登校時、校庭の陰で津田と真中が出くわした。
「おう、フトシ」
「あ? ああ、おはよ」
離れようと目を合わせず早歩きで逃げようとする。
「まだ続けてる?」
「バカ、もうやってねえよ」
「足洗ったのか」
「……なあ、お前といるとこ見られたくねえんだよ」
「お前の方が上手かったのにな」
「お前みたいになりたくないんだ。悪いけど」
「フトシって渾名だって俺がつけたのにな」
*
昼休み。
「お、津田じゃん。何してんの?」
「い、いや……別になんでも」
藤島がトイレを通りがかったところ、ひょいと津田が出てきたのだが、その様子が明らかにおかしかった。
「なんでもって、スマホ持ってんじゃん」
「あー……藤島だって持ってんだろ? 不良なんだから」
「いや、つかお前いま女子トイレから出てきたろ?」
「そ、そうか? 次、体育館だから早く行かないと」
「ちょっと借せよ」
「お、おい! 離せよあっ」
持っていたスマホを奪い取って画面をタップすると、トイレで撮ったと思しき画像が映し出された。
「お前これって」
「いいだろ別に」
「……え、何? どうやって撮ってんのこれ」
「あー……一番奥の個室はトイレの花子さんの件で誰も入らないのは知ってるだろ? そこで待機して隣の個室を狙って上からとか下からとか」
「うわーキモ……」
「……バラすのか?」
「いや……バラさねーけど──」
言いかけて藤島は妙案を思いついた。
「ちょっと俺の言うこと聞けよ」
「え?」
*
「おい一ノ瀬、落ちてたぞ。

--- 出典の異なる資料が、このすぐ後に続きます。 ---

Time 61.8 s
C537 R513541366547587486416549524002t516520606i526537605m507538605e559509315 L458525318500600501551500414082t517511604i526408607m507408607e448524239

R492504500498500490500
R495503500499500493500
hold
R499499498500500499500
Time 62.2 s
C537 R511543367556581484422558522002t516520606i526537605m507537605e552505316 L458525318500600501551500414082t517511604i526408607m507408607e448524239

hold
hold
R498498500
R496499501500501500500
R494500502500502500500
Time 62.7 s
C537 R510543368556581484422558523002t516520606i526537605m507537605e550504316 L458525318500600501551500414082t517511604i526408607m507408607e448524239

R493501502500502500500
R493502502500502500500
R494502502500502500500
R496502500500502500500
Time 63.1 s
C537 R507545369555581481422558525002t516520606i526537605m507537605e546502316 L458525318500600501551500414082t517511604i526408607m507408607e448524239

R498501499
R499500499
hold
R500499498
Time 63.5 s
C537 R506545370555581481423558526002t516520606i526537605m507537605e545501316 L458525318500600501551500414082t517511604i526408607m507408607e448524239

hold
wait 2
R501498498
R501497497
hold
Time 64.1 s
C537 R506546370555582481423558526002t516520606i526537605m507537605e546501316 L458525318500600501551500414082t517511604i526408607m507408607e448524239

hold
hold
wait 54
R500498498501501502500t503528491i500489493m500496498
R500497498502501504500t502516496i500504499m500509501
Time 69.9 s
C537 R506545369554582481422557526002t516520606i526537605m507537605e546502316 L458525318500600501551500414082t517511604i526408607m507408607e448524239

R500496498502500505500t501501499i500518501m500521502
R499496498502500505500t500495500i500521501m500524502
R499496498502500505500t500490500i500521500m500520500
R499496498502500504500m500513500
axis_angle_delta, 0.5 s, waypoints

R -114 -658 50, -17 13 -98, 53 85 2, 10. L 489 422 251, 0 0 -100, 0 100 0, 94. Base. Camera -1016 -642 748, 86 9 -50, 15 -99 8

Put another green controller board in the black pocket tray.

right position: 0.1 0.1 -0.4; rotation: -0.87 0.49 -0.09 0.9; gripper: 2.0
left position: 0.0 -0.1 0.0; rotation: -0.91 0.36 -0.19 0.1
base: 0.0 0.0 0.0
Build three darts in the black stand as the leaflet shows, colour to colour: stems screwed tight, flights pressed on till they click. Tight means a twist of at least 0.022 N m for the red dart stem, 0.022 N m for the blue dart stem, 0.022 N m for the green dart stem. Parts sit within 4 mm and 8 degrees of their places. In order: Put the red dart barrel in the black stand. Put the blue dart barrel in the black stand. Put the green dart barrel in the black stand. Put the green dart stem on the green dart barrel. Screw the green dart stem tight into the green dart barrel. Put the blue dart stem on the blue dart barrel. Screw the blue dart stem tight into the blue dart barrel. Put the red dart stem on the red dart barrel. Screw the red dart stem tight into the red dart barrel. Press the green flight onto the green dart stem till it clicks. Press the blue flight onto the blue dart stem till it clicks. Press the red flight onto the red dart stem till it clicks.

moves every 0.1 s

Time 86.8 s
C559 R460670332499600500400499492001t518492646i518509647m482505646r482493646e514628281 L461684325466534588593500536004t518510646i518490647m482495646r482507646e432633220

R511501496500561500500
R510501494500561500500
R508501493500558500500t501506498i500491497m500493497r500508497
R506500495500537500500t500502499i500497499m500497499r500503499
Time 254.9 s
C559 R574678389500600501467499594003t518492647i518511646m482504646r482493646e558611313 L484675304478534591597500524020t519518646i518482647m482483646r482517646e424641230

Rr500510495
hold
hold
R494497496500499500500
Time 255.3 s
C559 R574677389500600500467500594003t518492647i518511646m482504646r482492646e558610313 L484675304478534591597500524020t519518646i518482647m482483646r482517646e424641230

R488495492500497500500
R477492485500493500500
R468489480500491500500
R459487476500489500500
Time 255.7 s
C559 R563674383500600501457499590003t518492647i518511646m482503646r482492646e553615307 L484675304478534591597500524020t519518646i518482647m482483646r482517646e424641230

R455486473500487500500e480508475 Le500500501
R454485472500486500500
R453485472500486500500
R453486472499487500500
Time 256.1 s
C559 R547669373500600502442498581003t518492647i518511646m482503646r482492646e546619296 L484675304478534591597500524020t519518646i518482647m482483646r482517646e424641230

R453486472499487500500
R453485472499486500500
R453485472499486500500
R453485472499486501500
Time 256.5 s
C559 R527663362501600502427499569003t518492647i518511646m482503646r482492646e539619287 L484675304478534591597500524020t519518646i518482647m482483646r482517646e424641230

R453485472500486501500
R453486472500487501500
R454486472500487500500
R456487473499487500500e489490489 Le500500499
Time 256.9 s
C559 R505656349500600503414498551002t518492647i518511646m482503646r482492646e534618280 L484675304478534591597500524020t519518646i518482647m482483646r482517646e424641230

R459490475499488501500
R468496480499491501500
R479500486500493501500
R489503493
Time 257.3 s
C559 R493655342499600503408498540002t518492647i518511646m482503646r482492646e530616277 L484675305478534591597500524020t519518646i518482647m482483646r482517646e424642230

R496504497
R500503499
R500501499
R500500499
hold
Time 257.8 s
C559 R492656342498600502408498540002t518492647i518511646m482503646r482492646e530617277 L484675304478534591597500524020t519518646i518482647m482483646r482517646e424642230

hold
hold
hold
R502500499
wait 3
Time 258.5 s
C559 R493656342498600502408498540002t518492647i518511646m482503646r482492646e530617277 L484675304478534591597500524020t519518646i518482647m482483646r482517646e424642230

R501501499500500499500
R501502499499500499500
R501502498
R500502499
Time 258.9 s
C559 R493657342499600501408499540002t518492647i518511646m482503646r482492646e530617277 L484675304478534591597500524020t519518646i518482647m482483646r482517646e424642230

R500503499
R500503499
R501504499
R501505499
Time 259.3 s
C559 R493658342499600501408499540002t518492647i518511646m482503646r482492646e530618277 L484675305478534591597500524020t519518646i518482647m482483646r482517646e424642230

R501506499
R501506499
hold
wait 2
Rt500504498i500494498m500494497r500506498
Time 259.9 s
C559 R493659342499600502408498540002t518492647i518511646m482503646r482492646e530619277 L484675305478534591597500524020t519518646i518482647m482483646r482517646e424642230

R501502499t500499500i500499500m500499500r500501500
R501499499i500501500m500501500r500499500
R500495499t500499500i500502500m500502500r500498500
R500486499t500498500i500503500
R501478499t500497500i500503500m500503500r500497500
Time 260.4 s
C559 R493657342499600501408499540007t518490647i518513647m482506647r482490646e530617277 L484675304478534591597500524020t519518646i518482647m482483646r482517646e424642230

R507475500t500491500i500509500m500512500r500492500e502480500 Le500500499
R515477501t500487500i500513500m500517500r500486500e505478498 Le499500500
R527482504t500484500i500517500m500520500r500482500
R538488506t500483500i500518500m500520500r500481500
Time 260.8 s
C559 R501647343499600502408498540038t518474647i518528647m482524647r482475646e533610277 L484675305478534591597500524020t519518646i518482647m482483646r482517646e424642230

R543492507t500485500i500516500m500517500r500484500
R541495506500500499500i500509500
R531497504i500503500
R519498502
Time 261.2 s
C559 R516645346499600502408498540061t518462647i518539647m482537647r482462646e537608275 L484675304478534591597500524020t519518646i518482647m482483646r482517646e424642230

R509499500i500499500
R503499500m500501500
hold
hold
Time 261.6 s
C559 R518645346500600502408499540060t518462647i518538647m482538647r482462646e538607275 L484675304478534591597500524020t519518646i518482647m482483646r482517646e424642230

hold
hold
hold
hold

はい」
「ありがと」
「お前ってそんな感じなのに消しゴムはすっごい普通なんだな。もっとおしゃれなやつとかカワイイの使ってるかと思った」
えーと、こいつは……ああ、お調子者の藤島か。
拾ってくれたのはありがたいけど、これは、うーんと……。ああ、ね。そういうこと?
「でしょ?? 変かな?」
ちょっとおどけた風で返す。
「いやーギャップがあっていいんじゃね?」
「だってなんでもかんでもカワイイの持ってるのってわざとらしくない?」
「そう? でもさすがにそんな消しゴムいっぱいに名前を書くのは……いくらラベルで隠れてるっつったって」
「なに引いてんの?」
「だって恥ずくね?」
「だってまさか見られると思ってないもん」
「ってことは恥ずいんじゃん」
「まあね」
笑い合ってすぐ別れ、瑠衣は仲川を呼び出した。
「はいこれ」
唖然とする仲川。
「あ、ああ……な、何、この消しゴムは」
「何って、藤島功くんが拾ってくれた私の名前が書いてある仲川太一くんのおまじないの消しゴムだと思うんだけど、違った?」
意地悪な目でニコッと笑って仲川の反応を愉しんでみる。
「あ、何を根拠にそんなこ……えーと」
「じゃあこれ捨てちゃってもいいよね、バレちゃったらおまじないの効果ないし」
「ああ、持ち主がこ、困ると思うから、あ……」
「私のことが好きなのはよくわかったから、ちょっと手伝って欲しいんだけど。当然オッケーでしょ?」
瑠衣は有無を言わさず、小悪魔的感覚で仲川を強引に巻き込んだ。